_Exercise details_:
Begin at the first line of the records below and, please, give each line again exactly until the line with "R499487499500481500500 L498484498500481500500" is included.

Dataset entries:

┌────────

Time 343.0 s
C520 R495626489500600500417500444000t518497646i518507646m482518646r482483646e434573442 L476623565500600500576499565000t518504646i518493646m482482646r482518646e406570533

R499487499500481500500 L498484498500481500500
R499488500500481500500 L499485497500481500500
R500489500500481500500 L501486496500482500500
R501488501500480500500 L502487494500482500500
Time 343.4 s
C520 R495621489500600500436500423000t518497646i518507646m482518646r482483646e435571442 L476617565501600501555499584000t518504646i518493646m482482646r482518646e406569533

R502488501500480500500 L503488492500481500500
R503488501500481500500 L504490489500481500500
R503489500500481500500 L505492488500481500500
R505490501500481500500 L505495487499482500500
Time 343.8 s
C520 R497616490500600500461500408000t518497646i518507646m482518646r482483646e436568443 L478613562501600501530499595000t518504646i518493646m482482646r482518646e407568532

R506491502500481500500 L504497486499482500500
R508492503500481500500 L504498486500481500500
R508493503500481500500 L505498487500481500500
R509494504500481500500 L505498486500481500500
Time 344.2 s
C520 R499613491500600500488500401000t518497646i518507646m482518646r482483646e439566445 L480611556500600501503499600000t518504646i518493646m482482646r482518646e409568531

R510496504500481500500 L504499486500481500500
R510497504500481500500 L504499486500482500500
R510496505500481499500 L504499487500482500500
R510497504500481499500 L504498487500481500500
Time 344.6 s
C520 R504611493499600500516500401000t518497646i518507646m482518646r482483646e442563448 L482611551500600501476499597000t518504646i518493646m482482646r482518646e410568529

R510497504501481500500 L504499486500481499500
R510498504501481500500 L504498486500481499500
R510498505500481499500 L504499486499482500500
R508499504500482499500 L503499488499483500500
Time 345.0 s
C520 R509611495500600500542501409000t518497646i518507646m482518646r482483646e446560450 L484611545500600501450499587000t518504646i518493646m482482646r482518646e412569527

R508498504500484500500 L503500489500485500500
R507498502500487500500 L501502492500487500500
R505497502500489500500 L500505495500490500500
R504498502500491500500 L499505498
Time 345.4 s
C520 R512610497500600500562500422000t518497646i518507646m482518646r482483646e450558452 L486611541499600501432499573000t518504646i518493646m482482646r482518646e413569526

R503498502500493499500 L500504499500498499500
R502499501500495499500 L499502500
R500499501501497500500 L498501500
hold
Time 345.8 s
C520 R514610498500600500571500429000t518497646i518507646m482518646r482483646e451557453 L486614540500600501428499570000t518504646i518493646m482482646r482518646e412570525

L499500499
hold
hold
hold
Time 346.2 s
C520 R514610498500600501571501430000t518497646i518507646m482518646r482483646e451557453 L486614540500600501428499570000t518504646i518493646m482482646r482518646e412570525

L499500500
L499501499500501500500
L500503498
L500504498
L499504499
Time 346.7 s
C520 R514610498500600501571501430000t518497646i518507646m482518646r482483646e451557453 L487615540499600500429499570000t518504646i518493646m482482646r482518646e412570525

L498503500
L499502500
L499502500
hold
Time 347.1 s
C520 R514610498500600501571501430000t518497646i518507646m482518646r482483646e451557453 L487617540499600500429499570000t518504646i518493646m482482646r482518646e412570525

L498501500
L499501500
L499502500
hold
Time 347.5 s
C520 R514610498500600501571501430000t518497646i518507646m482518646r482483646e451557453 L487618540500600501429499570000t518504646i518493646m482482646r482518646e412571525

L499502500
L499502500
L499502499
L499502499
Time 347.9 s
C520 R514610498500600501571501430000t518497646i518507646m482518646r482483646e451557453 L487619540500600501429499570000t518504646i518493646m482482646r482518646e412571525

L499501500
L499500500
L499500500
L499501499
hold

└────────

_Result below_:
Time 343.0 s
C520 R495626489500600500417500444000t518497646i518507646m482518646r482483646e434573442 L476623565500600500576499565000t518504646i518493646m482482646r482518646e406570533

R499487499500481500500 L498484498500481500500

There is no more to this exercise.